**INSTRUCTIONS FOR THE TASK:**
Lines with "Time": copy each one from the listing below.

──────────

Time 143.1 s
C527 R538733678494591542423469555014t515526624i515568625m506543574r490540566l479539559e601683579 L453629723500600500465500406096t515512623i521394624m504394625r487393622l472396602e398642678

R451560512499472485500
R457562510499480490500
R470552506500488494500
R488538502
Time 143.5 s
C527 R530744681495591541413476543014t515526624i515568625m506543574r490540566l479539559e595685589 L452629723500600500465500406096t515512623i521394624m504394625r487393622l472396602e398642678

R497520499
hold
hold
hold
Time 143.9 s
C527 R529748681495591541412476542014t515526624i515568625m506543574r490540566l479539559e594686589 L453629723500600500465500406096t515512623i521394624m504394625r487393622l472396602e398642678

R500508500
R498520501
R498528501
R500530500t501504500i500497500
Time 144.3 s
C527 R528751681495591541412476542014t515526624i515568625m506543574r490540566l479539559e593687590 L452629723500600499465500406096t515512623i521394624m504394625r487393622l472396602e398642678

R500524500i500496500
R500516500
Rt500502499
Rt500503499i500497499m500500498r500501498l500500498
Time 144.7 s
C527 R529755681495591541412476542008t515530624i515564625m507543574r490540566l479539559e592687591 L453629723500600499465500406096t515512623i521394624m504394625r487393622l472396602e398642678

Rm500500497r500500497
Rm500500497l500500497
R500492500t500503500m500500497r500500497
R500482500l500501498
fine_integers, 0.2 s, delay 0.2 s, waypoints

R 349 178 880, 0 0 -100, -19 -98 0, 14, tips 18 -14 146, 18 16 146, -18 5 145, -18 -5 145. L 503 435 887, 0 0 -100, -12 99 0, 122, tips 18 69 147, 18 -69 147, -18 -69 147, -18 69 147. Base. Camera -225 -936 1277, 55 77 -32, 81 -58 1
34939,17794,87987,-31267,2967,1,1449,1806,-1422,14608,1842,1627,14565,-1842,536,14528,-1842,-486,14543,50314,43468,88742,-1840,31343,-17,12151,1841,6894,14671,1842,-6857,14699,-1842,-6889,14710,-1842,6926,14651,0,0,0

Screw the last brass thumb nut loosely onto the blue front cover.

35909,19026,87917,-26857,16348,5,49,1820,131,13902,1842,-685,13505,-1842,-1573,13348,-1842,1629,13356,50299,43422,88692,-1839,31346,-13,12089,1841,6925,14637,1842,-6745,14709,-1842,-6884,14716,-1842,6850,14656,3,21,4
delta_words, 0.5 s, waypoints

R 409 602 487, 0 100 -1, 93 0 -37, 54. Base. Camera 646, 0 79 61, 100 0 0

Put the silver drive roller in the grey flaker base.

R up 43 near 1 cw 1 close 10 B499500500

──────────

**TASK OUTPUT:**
Time 143.1 s
Time 143.5 s
Time 143.9 s
Time 144.3 s
Time 144.7 s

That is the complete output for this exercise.